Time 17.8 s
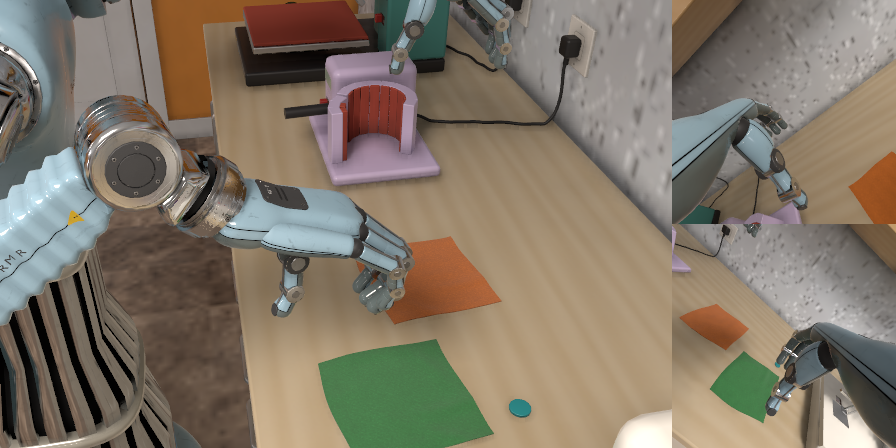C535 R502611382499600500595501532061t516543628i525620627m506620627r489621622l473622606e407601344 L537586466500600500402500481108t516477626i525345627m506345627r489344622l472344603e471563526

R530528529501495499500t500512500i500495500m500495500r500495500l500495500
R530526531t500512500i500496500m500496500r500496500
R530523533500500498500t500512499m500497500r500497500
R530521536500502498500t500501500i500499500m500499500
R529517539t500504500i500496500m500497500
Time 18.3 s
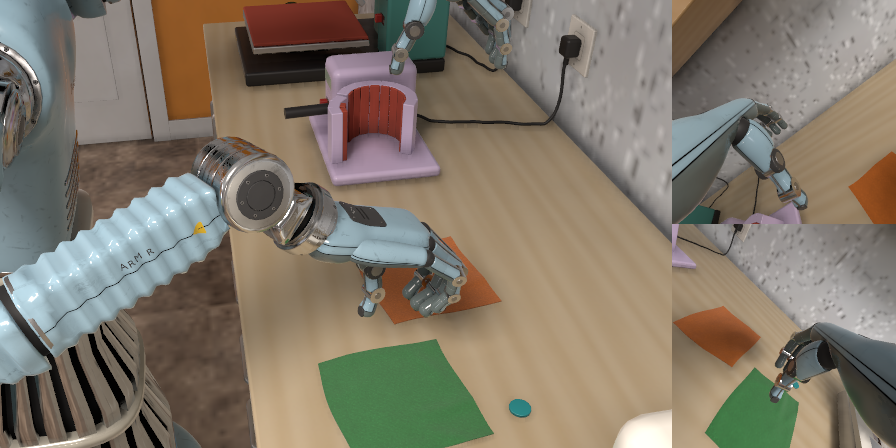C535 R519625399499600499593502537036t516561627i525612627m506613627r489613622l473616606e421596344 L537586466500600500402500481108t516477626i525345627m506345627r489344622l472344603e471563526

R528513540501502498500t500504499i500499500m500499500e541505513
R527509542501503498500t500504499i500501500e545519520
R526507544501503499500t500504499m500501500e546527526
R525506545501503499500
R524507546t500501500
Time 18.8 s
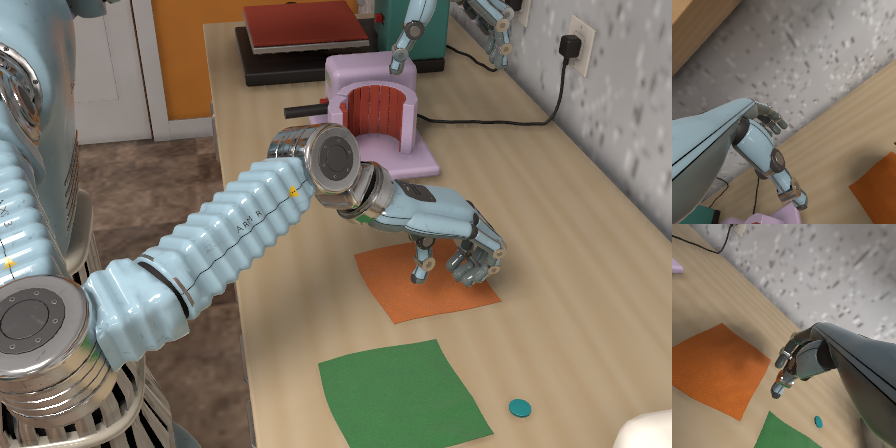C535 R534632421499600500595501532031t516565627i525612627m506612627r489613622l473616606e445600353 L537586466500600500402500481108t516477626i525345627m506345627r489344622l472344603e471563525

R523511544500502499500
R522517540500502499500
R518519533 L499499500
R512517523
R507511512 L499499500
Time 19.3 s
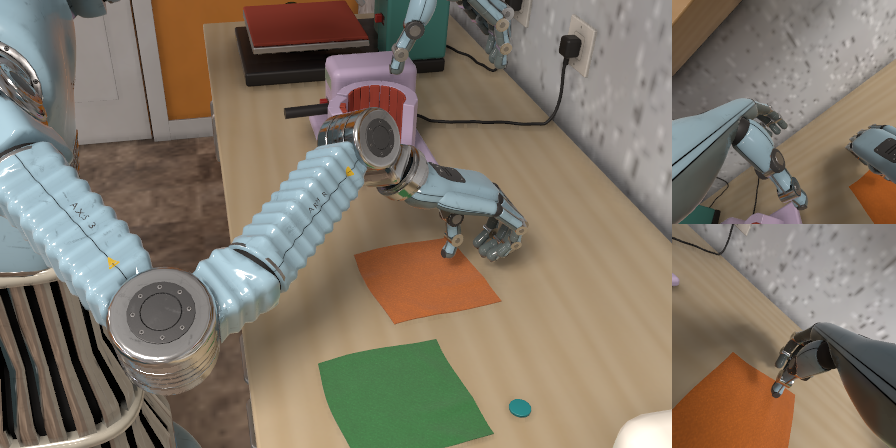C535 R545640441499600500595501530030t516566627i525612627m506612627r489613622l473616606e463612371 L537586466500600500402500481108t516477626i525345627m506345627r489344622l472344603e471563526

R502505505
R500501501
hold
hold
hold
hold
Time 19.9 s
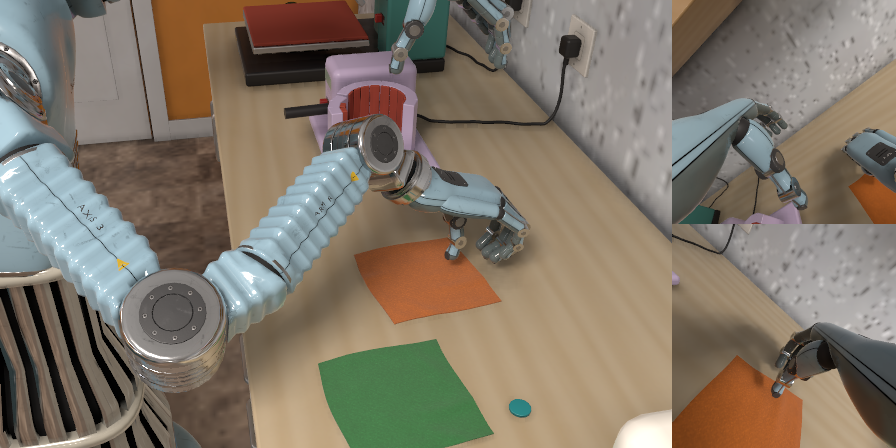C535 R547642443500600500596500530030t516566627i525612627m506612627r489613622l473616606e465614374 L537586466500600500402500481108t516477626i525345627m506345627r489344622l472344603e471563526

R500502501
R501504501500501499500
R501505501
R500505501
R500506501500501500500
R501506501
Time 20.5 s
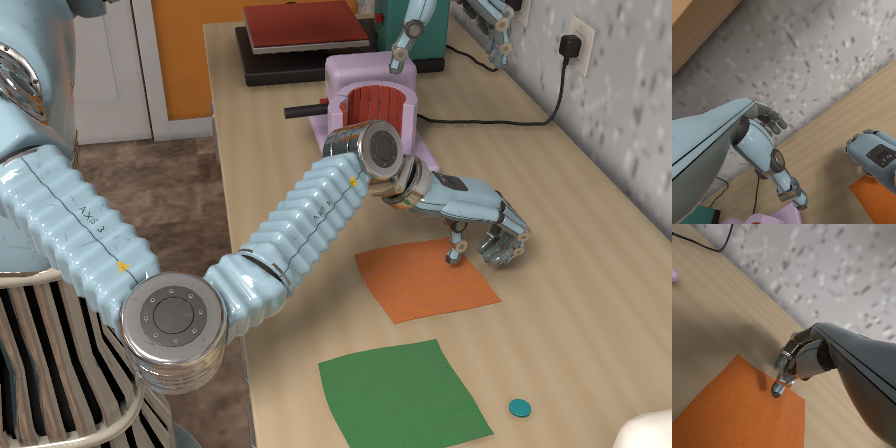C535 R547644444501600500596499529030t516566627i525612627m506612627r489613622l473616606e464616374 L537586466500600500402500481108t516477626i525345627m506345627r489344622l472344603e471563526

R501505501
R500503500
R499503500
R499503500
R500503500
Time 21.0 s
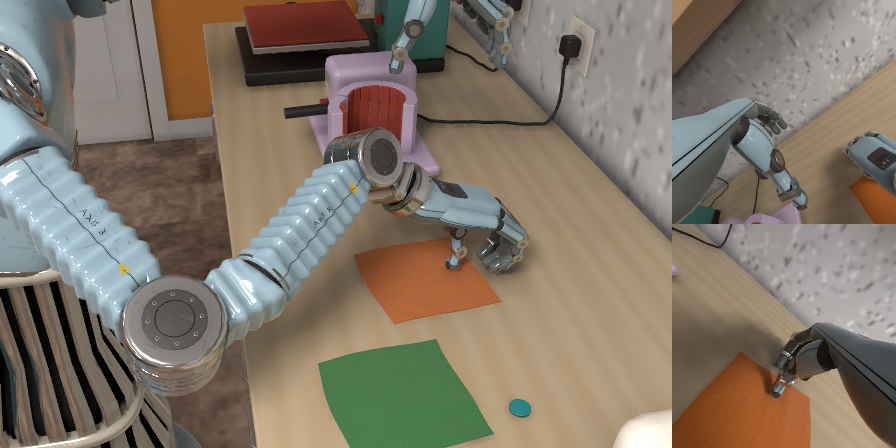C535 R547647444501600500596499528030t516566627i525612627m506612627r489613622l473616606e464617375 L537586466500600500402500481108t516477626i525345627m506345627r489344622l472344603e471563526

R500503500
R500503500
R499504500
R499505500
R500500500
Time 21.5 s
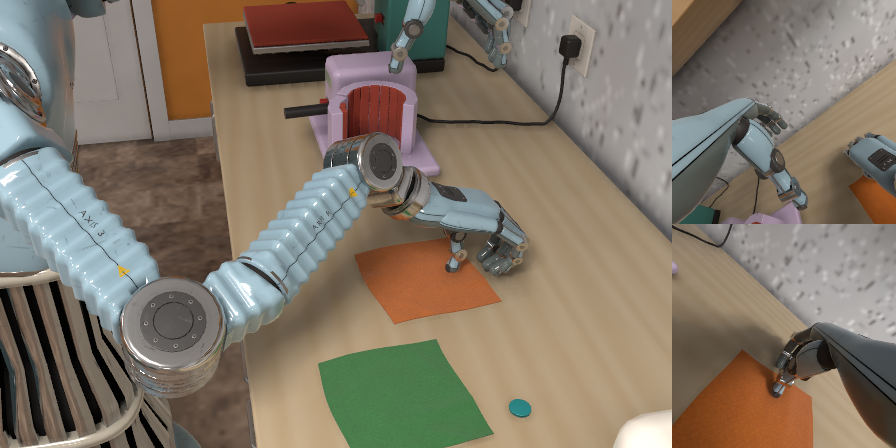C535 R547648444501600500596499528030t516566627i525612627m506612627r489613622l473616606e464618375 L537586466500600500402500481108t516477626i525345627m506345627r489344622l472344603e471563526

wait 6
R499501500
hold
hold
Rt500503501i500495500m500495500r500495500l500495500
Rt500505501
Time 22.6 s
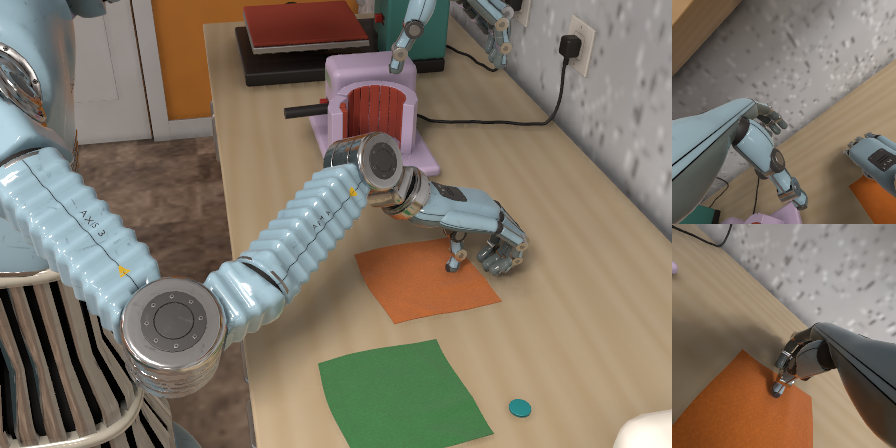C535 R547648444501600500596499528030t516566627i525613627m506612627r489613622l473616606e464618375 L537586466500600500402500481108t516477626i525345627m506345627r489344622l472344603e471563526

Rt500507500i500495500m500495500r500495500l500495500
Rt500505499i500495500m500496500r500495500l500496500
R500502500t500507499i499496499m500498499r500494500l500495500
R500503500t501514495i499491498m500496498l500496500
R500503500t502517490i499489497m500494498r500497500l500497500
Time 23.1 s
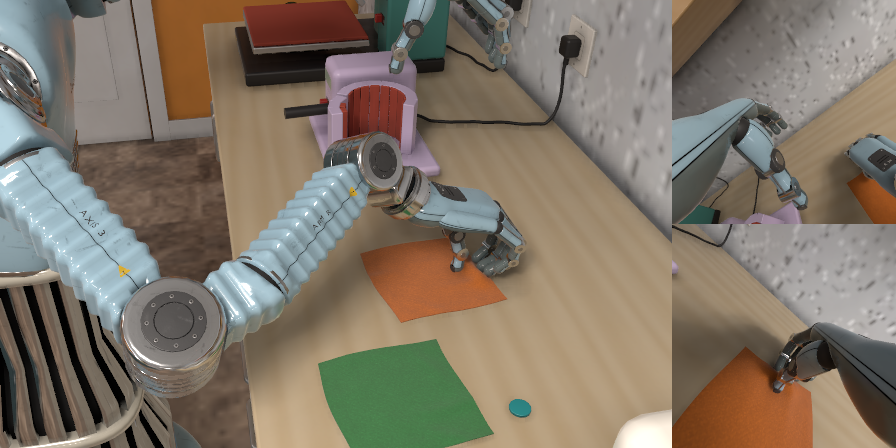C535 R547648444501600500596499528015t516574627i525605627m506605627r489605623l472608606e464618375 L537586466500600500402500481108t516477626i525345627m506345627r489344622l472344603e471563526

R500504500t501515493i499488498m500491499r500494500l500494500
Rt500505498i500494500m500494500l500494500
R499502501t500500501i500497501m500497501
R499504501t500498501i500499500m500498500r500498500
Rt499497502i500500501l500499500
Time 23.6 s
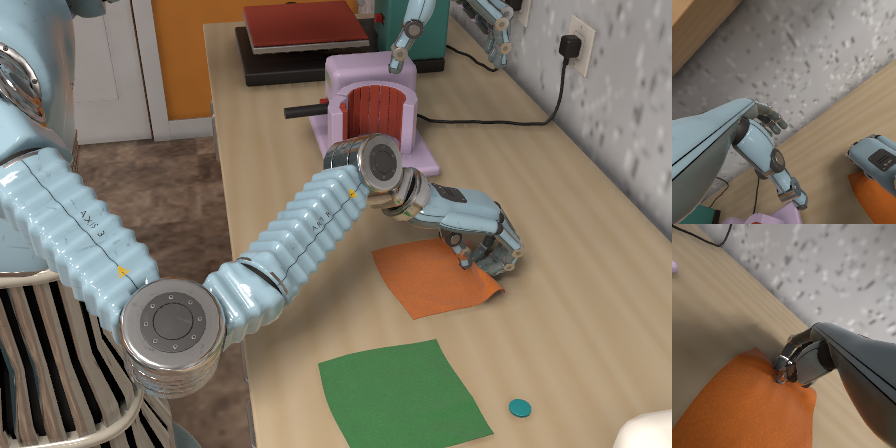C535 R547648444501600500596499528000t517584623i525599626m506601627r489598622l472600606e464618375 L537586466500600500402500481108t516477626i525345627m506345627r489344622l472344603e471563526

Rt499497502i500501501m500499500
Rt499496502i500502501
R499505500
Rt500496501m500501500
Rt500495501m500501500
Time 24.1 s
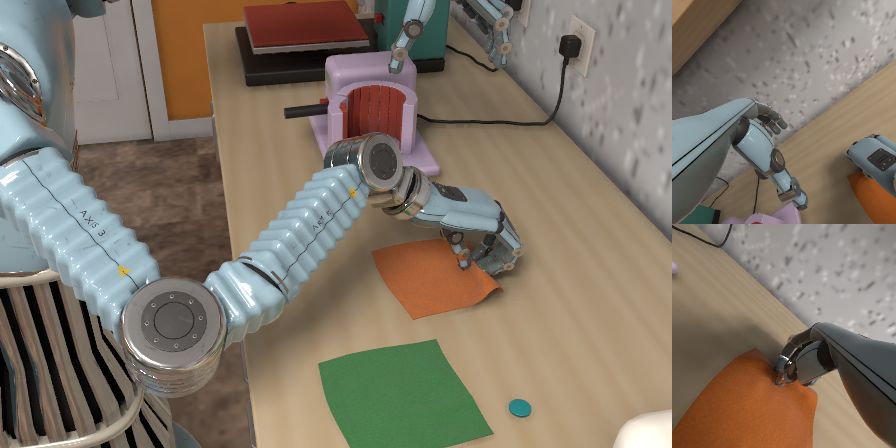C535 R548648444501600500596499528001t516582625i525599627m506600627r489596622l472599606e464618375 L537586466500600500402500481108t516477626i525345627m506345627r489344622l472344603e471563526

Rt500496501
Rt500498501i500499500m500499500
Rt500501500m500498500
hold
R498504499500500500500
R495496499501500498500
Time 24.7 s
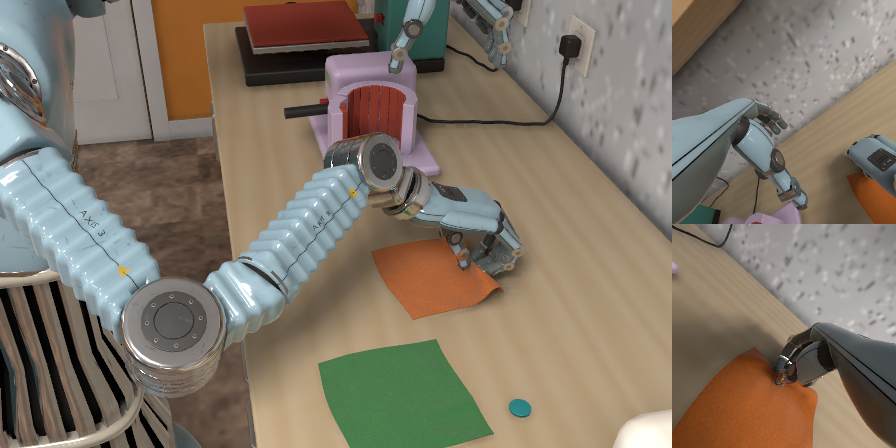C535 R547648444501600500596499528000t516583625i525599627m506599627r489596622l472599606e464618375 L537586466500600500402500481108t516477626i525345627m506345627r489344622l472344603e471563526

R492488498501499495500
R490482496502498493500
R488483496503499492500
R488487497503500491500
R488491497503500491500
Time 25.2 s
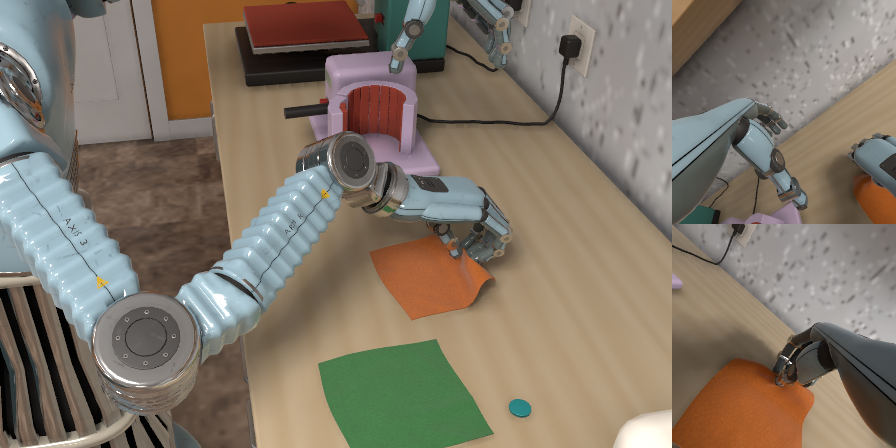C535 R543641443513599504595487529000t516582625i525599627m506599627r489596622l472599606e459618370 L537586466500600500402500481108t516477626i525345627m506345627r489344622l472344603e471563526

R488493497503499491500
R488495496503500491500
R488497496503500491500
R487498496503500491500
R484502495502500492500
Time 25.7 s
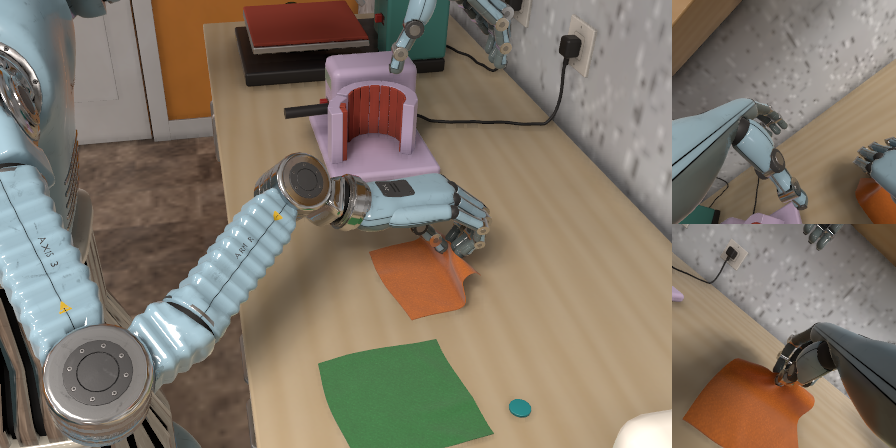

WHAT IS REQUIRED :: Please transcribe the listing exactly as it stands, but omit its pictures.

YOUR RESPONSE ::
Time 17.8 s
C535 R502611382499600500595501532061t516543628i525620627m506620627r489621622l473622606e407601344 L537586466500600500402500481108t516477626i525345627m506345627r489344622l472344603e471563526

R530528529501495499500t500512500i500495500m500495500r500495500l500495500
R530526531t500512500i500496500m500496500r500496500
R530523533500500498500t500512499m500497500r500497500
R530521536500502498500t500501500i500499500m500499500
R529517539t500504500i500496500m500497500
Time 18.3 s
C535 R519625399499600499593502537036t516561627i525612627m506613627r489613622l473616606e421596344 L537586466500600500402500481108t516477626i525345627m506345627r489344622l472344603e471563526

R528513540501502498500t500504499i500499500m500499500e541505513
R527509542501503498500t500504499i500501500e545519520
R526507544501503499500t500504499m500501500e546527526
R525506545501503499500
R524507546t500501500
Time 18.8 s
C535 R534632421499600500595501532031t516565627i525612627m506612627r489613622l473616606e445600353 L537586466500600500402500481108t516477626i525345627m506345627r489344622l472344603e471563525

R523511544500502499500
R522517540500502499500
R518519533 L499499500
R512517523
R507511512 L499499500
Time 19.3 s
C535 R545640441499600500595501530030t516566627i525612627m506612627r489613622l473616606e463612371 L537586466500600500402500481108t516477626i525345627m506345627r489344622l472344603e471563526

R502505505
R500501501
hold
hold
hold
hold
Time 19.9 s
C535 R547642443500600500596500530030t516566627i525612627m506612627r489613622l473616606e465614374 L537586466500600500402500481108t516477626i525345627m506345627r489344622l472344603e471563526

R500502501
R501504501500501499500
R501505501
R500505501
R500506501500501500500
R501506501
Time 20.5 s
C535 R547644444501600500596499529030t516566627i525612627m506612627r489613622l473616606e464616374 L537586466500600500402500481108t516477626i525345627m506345627r489344622l472344603e471563526

R501505501
R500503500
R499503500
R499503500
R500503500
Time 21.0 s
C535 R547647444501600500596499528030t516566627i525612627m506612627r489613622l473616606e464617375 L537586466500600500402500481108t516477626i525345627m506345627r489344622l472344603e471563526

R500503500
R500503500
R499504500
R499505500
R500500500
Time 21.5 s
C535 R547648444501600500596499528030t516566627i525612627m506612627r489613622l473616606e464618375 L537586466500600500402500481108t516477626i525345627m506345627r489344622l472344603e471563526

wait 6
R499501500
hold
hold
Rt500503501i500495500m500495500r500495500l500495500
Rt500505501
Time 22.6 s
C535 R547648444501600500596499528030t516566627i525613627m506612627r489613622l473616606e464618375 L537586466500600500402500481108t516477626i525345627m506345627r489344622l472344603e471563526

Rt500507500i500495500m500495500r500495500l500495500
Rt500505499i500495500m500496500r500495500l500496500
R500502500t500507499i499496499m500498499r500494500l500495500
R500503500t501514495i499491498m500496498l500496500
R500503500t502517490i499489497m500494498r500497500l500497500
Time 23.1 s
C535 R547648444501600500596499528015t516574627i525605627m506605627r489605623l472608606e464618375 L537586466500600500402500481108t516477626i525345627m506345627r489344622l472344603e471563526

R500504500t501515493i499488498m500491499r500494500l500494500
Rt500505498i500494500m500494500l500494500
R499502501t500500501i500497501m500497501
R499504501t500498501i500499500m500498500r500498500
Rt499497502i500500501l500499500
Time 23.6 s
C535 R547648444501600500596499528000t517584623i525599626m506601627r489598622l472600606e464618375 L537586466500600500402500481108t516477626i525345627m506345627r489344622l472344603e471563526

Rt499497502i500501501m500499500
Rt499496502i500502501
R499505500
Rt500496501m500501500
Rt500495501m500501500
Time 24.1 s
C535 R548648444501600500596499528001t516582625i525599627m506600627r489596622l472599606e464618375 L537586466500600500402500481108t516477626i525345627m506345627r489344622l472344603e471563526

Rt500496501
Rt500498501i500499500m500499500
Rt500501500m500498500
hold
R498504499500500500500
R495496499501500498500
Time 24.7 s
C535 R547648444501600500596499528000t516583625i525599627m506599627r489596622l472599606e464618375 L537586466500600500402500481108t516477626i525345627m506345627r489344622l472344603e471563526

R492488498501499495500
R490482496502498493500
R488483496503499492500
R488487497503500491500
R488491497503500491500
Time 25.2 s
C535 R543641443513599504595487529000t516582625i525599627m506599627r489596622l472599606e459618370 L537586466500600500402500481108t516477626i525345627m506345627r489344622l472344603e471563526

R488493497503499491500
R488495496503500491500
R488497496503500491500
R487498496503500491500
R484502495502500492500
Time 25.7 s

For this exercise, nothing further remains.